Report highlights that availability of contextual data from smartphone, cloud and social media usage will create revenue opportunities

Businesses are now able to derive new revenue streams from context-based services, in which real-world and digital data are reconciled in order to provide new services and value to existing or potential customers.

The trend is one of six highlighted in a new report, Accenture Technology Vision 2012.

Gavin Michael, Accenture's chief technology innovation officer, who spearheaded the report, explained that the trend is already seeing traction within some enterprises: "CIOs and other IT leaders who have started to leverage contextual data to build a deeper understanding of consumer preferences and habits are establishing themselves as strategic players within their companies.

"They are teaming up more effectively with functions such as sales and marketing, and leveraging contextual services to drive new revenue and deliver more value for their businesses."

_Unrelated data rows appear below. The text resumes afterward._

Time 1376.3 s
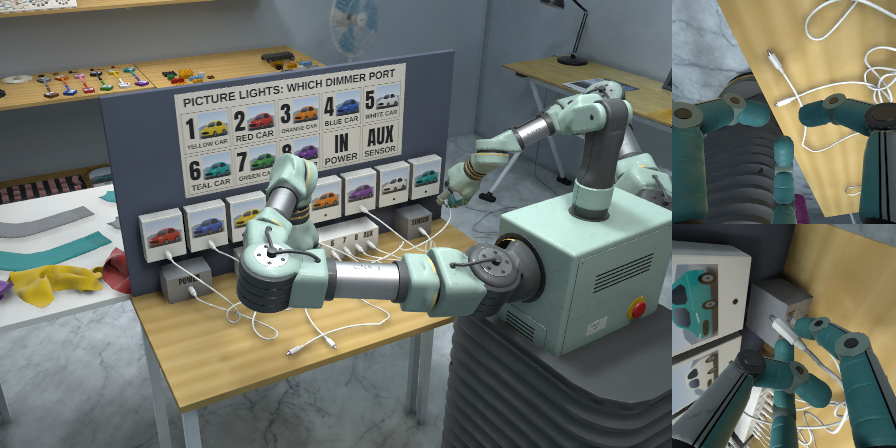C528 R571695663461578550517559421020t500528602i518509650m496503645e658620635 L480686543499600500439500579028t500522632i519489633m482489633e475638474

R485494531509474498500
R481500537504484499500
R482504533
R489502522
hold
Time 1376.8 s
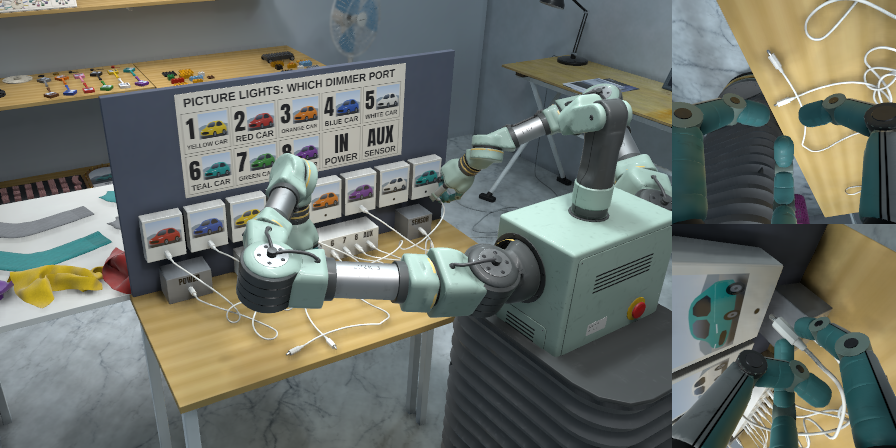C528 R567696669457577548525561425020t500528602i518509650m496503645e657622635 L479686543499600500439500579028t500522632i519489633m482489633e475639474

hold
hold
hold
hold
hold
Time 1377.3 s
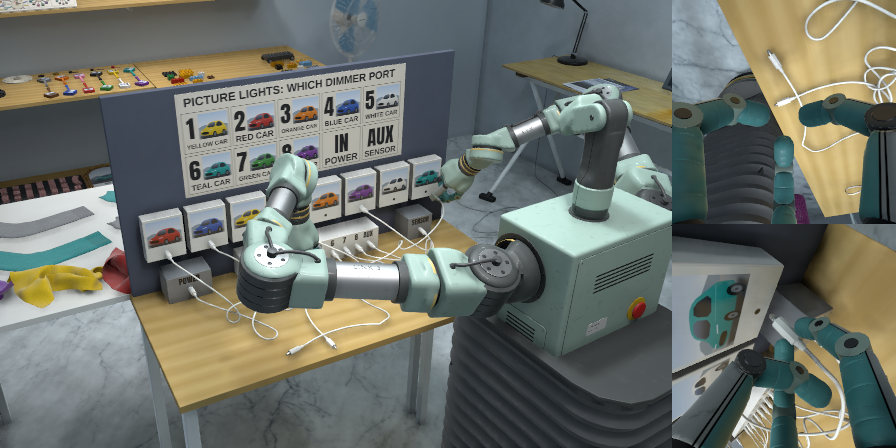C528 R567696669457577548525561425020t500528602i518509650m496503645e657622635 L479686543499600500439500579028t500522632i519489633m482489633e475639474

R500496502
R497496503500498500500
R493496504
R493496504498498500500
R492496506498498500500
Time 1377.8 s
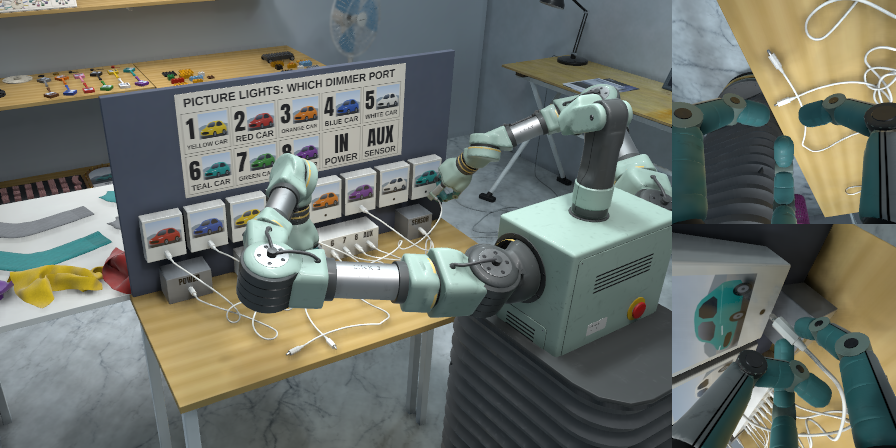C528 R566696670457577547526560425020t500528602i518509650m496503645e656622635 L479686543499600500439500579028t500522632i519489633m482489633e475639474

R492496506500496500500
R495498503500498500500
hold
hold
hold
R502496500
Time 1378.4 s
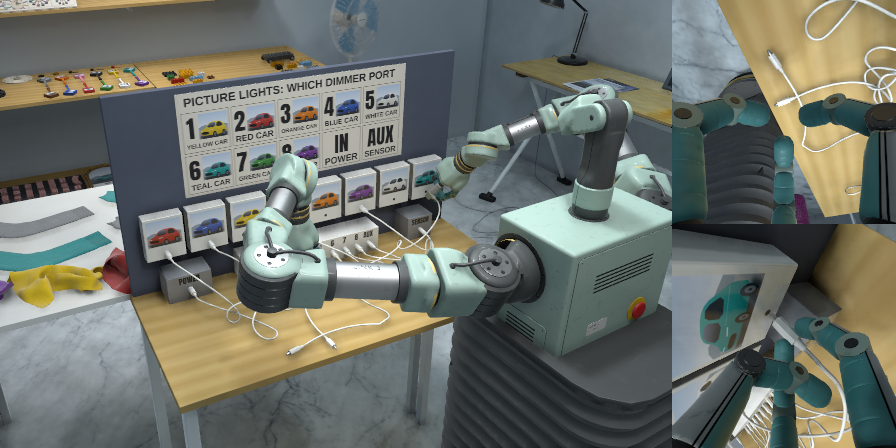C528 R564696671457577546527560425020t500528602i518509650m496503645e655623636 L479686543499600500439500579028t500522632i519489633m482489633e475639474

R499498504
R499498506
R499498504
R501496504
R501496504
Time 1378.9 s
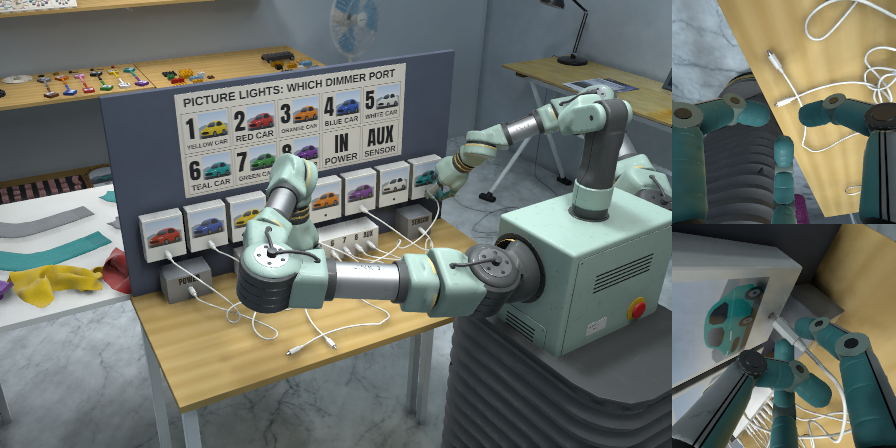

One example given by Accenture of how context-based services might create new business opportunities is a travel company that scans Twitter accounts in search of mentions about upcoming trips.

It then informs hotels located in the communities where the traveller is headed. The hotel can contact the traveller with discounted rates.

Another trend highlighted in the report is converging data architectures in which the challenge of big data will be not only the rising volume but also the need to develop new data architectures for handling both structured and unstructured information effectively.

Other trends include industrialised data services, which sees data being decoupled from applications and no longer owned by a single business; and social-driven IT , where social media is no longer just a "bolt-on" marketing channel for organisations, but a catalyst that will change the ways customers, employees and partners use technology to interact.

This is in addition to the trends of PaaS-enabled agility, in which PaaS [Platform-as-a-Service] providers will increasingly offer the additional components of reusable business services, integration capabilities and extension capabilities; and orchestrated analytical security, in which companies are more connected than ever, through the web, mobile technologies and partnerships.